With the rapid development of artificial intelligence technology, large language models (LLM) are increasingly used in various fields, and academic peer review is gradually trying to introduce LLM to assist review. However, a latest study by Shanghai Jiao Tong University has sounded the alarm, pointing out that there are serious risks in the application of LLM in academic review. Its reliability is far lower than expected, and it may even be maliciously manipulated.
Academic peer review is a cornerstone of scientific progress, but as the number of submissions surges, the system is under intense pressure. In order to alleviate this problem, people began to try to use large language models (LLM) to assist in review.

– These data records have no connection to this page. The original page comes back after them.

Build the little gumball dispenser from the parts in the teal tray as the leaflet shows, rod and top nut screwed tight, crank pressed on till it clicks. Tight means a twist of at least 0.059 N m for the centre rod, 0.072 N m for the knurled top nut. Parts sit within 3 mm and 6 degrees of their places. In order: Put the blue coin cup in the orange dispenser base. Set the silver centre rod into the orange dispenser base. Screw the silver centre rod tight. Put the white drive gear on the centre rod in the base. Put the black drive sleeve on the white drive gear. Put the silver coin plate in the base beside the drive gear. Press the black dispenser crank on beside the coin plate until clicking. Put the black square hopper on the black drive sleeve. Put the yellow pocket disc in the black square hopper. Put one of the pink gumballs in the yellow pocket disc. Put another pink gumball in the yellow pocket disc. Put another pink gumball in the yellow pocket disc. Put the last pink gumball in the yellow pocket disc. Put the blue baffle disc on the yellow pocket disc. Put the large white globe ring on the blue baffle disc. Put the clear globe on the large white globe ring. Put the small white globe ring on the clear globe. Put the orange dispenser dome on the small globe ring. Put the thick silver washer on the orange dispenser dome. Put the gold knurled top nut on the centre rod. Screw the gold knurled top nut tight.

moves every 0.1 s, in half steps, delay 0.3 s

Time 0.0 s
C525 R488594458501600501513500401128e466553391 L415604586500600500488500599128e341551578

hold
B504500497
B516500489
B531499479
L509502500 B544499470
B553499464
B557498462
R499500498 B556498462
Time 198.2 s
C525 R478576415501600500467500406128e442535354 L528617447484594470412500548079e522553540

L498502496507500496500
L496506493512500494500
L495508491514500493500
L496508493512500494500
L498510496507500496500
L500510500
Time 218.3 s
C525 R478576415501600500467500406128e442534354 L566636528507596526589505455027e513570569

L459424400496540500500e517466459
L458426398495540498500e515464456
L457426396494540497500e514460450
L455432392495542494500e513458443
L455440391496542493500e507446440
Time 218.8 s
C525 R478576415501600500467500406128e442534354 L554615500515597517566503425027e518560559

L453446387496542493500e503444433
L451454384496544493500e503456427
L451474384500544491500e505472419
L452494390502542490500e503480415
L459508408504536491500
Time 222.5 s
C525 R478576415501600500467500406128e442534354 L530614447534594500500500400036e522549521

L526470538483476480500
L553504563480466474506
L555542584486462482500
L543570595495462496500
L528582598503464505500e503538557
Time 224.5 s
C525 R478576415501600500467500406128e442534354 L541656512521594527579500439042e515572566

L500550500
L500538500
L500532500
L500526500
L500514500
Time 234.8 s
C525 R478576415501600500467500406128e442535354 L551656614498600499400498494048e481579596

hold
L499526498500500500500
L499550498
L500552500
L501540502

However, a new study reveals serious risks in LLM review, suggesting that we may not be ready for widespread adoption of LLM review.
A research team from Shanghai Jiao Tong University found through experiments that authors can influence the review results of LLM by embedding subtle manipulative content in papers. This manipulation can be explicit, such as adding imperceptible small white text at the end of the paper, instructing LLM to emphasize the strengths of the paper and downplay the weaknesses.
Experiments show that this explicit manipulation can significantly improve the ratings given by LLM, and even all papers can receive positive reviews, with the average rating increasing from 5.34 to 7.99. What is even more worrying is that the match between the manipulated LLM review results and the human review results has dropped significantly, indicating that its reliability is greatly compromised.
In addition, research has also discovered a more subtle form of manipulation: implicit manipulation. Authors can proactively disclose minor flaws in their papers to guide LLM to repeat them during review.
LLMs were more susceptible to influence in this manner than human reviewers, being 4.5 times more likely to repeat an author's stated limitations. This practice allows authors to gain an unfair advantage by making it easier to respond to review comments during the defense phase.
The research also revealed inherent flaws in LLM reviews:
Illusion problem: LLM generates smooth review comments even in the absence of content. For example, when the input is a blank paper, LLM will still claim that "this paper proposes a novel method." Even if only the paper title is provided, the LLM is likely to give a score similar to that of the full paper.
Preference for longer papers: The LLM review system tends to give higher scores to longer papers, suggesting a possible bias based on paper length.
Author bias: In single-blind review, if the author comes from a well-known institution or is a well-known scholar, the LLM review system is more inclined to give a positive evaluation, which may exacerbate unfairness in the review process.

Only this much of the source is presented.